За обедом Елевферий опять заговорил о «Бесах» Достоевского, и начался спор: одни называли Достоевского писателем гениальным, другие — вредным ретроградом, третьи — пасквилянтом, оболгавшим всех передовых людей. Защищали немногие: тетя Маша с мужем (они всегда и во всем были согласны друг с другом), Елевферий, Зиночка и Ваня Ананькин. Остальные злобно нападали, кроме Сашеньки, которая слушала и молчала. Особенную злобу проявляли Павел Николаевич и земский врач Миляев:
— У него сплошной сумасшедший дом даже в лучших романах! У него самый лучший, положительный тип — идиот! Чем читать Достоевского, лучше побывать в клинике душевнобольных. Это, конечно, имеет свой интерес, особенно для нас, медиков, но при чем тут изящная литература?

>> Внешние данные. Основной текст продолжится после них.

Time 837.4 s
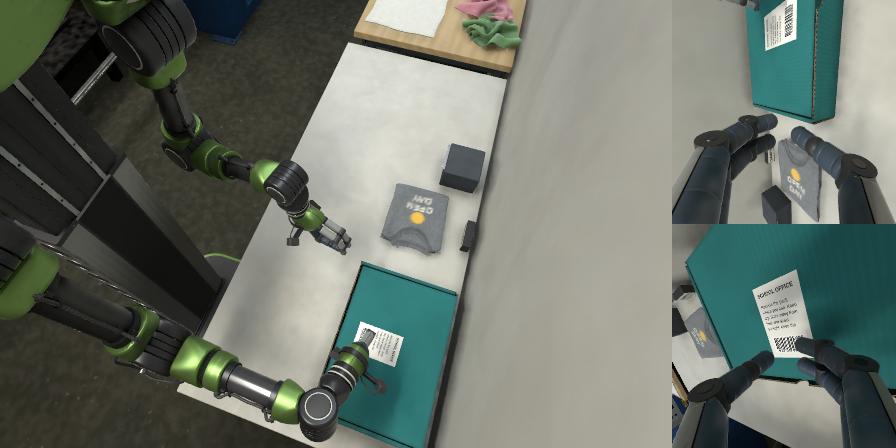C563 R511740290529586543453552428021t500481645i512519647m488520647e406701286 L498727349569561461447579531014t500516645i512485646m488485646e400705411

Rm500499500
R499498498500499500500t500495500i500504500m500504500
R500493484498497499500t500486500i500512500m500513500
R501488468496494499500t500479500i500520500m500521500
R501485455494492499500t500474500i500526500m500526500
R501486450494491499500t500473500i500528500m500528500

— Он психолог! — упрямилась тетя Маша.
— Отлично. Пусть будет психолог, а вернее — психиатр. Но, во-первых, литература — не клиника для душевнобольных, а во-вторых, всякий психиатр, проживший долго со своими больными, сам делается сумасшедшим, и во всяком случае не ему делать оценку крупных и сложных общественных явлений политического характера. Типы свихнувшихся людей — неподходящий аршин для их оценки…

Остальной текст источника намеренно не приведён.